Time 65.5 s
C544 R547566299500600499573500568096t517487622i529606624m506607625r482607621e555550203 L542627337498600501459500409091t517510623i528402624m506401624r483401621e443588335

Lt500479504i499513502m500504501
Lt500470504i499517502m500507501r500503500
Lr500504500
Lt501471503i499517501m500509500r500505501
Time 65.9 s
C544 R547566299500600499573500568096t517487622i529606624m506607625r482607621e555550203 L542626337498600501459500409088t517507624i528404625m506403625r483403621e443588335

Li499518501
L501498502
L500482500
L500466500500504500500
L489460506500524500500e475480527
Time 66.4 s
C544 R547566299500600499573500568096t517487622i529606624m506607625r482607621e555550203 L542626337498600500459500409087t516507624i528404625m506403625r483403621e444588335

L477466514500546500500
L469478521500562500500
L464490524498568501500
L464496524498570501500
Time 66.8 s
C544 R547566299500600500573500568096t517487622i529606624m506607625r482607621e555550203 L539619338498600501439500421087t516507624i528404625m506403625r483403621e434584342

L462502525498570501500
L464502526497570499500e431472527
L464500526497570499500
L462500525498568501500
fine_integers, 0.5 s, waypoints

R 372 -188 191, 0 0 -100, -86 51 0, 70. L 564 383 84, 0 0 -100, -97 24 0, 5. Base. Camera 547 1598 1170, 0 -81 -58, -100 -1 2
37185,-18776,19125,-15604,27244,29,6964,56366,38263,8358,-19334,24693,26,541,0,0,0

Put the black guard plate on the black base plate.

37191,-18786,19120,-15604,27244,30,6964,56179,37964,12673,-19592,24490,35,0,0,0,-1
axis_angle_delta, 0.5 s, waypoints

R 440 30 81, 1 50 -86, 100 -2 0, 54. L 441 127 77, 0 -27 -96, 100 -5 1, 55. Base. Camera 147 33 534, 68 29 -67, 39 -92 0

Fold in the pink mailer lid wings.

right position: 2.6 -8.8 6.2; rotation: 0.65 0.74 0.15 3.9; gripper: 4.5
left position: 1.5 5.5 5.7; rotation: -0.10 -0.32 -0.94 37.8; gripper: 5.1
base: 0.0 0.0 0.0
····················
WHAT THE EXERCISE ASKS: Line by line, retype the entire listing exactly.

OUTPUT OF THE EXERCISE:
Time 65.5 s
C544 R547566299500600499573500568096t517487622i529606624m506607625r482607621e555550203 L542627337498600501459500409091t517510623i528402624m506401624r483401621e443588335

Lt500479504i499513502m500504501
Lt500470504i499517502m500507501r500503500
Lr500504500
Lt501471503i499517501m500509500r500505501
Time 65.9 s
C544 R547566299500600499573500568096t517487622i529606624m506607625r482607621e555550203 L542626337498600501459500409088t517507624i528404625m506403625r483403621e443588335

Li499518501
L501498502
L500482500
L500466500500504500500
L489460506500524500500e475480527
Time 66.4 s
C544 R547566299500600499573500568096t517487622i529606624m506607625r482607621e555550203 L542626337498600500459500409087t516507624i528404625m506403625r483403621e444588335

L477466514500546500500
L469478521500562500500
L464490524498568501500
L464496524498570501500
Time 66.8 s
C544 R547566299500600500573500568096t517487622i529606624m506607625r482607621e555550203 L539619338498600501439500421087t516507624i528404625m506403625r483403621e434584342

L462502525498570501500
L464502526497570499500e431472527
L464500526497570499500
L462500525498568501500
fine_integers, 0.5 s, waypoints

R 372 -188 191, 0 0 -100, -86 51 0, 70. L 564 383 84, 0 0 -100, -97 24 0, 5. Base. Camera 547 1598 1170, 0 -81 -58, -100 -1 2
37185,-18776,19125,-15604,27244,29,6964,56366,38263,8358,-19334,24693,26,541,0,0,0

Put the black guard plate on the black base plate.

37191,-18786,19120,-15604,27244,30,6964,56179,37964,12673,-19592,24490,35,0,0,0,-1
axis_angle_delta, 0.5 s, waypoints

R 440 30 81, 1 50 -86, 100 -2 0, 54. L 441 127 77, 0 -27 -96, 100 -5 1, 55. Base. Camera 147 33 534, 68 29 -67, 39 -92 0

Fold in the pink mailer lid wings.

right position: 2.6 -8.8 6.2; rotation: 0.65 0.74 0.15 3.9; gripper: 4.5
left position: 1.5 5.5 5.7; rotation: -0.10 -0.32 -0.94 37.8; gripper: 5.1
base: 0.0 0.0 0.0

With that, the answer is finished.